XML

Types of Nodes

The XPath data model includes seven possible node types: root, element, attribute, namespace, processing instruction, comment, and text. Let's look at each of these node types in detail.

root nodes

The root node is at the root of the tree. It is the parent of the document element. As mentioned, in XPath the document element contains the entire document. The root node contains element nodes. It also contains all of the processing instructions and comments that occur in the prolog and end of the document. The prolog consists of two optional parts: the XML declaration and a DTD.

element nodes

Every element in the document has a corresponding element node. The children of an element node include other element nodes, comment nodes, processing instruction nodes, and text nodes for their content. When you view an element node, all internal and external entity references are expanded. All character references are resolved. The descendants of an element node are the children of the element and their descendants.

The value for an element node is the string that results from concatenating all the character content in all the element's descendants. The value for the root node and the document element node are the same. Element nodes are ordered according to the order of the begin tags of the elements in the document after expansion of general entities. This ordering is called document order.

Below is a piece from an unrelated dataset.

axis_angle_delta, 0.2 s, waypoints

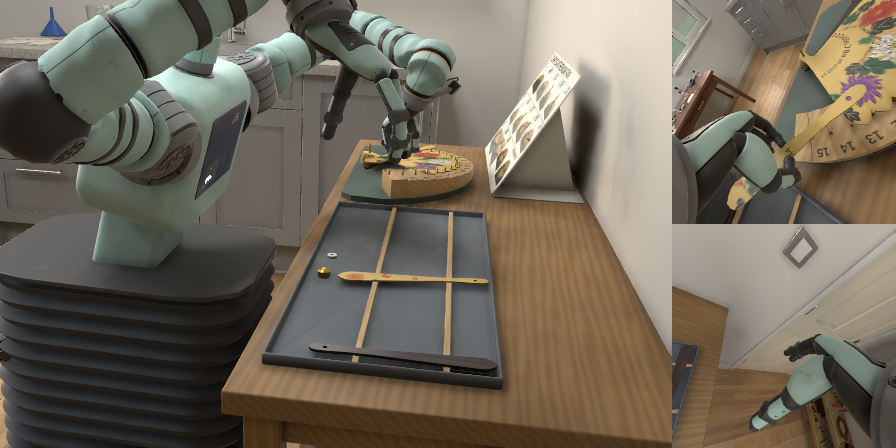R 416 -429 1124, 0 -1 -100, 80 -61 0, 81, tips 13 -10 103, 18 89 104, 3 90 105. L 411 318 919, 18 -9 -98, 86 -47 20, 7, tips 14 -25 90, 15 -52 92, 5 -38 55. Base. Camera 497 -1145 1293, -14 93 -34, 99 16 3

An element node can have a unique identifier that is declared in the DTD as ID. No two elements can have the same value for an ID in the same document. If two elements have the same ID in the same document, the document is invalid.

attribute nodes

Each element has an associated set of attribute nodes. An attribute that is using a default value is treated the same as an attribute that has a specified value. For an optional attribute (declared as #IMPLIED) that has no default value, if there is no value specified for the attribute, there will be no node for this attribute.

Each attribute node has a name and a string value. The value can be a zero length string ("").

namespace nodes

Every element has an associated set of namespace nodes, one for each namespace prefix that is within the scope of the element and one for the default namespace if it exists. This means that there will be a namespace node for the following attributes:

  • Every attribute of the element whose name begins with xmlns;
  • Every attribute of an ancestor element whose name begins with xmlns (unless the ancestor element has been used previously);
  • The xmlns attribute, unless its value is an empty string

Each namespace node has a name, which is a string giving the prefix, and a value, which is the namespace URI.

processing instruction nodes

An XML parser ignores processing instructions, but they can be used to pass instructions to an XML application. Every processing instruction in the XML document has a corresponding processing instruction node. Currently, processing instructions located within the DTD don't have corresponding processing instruction nodes. A processing instruction node has a name, which is a string equal to the processing instruction's target, and a value, which is a string containing the characters following the target and ending before the terminating ?> characters.

comment nodes

Every comment in the XML document has a corresponding comment node. Every comment node has a value, which is a string containing the comment text.

text nodes

All character content is grouped into text nodes. Text nodes do not have preceding or following text nodes.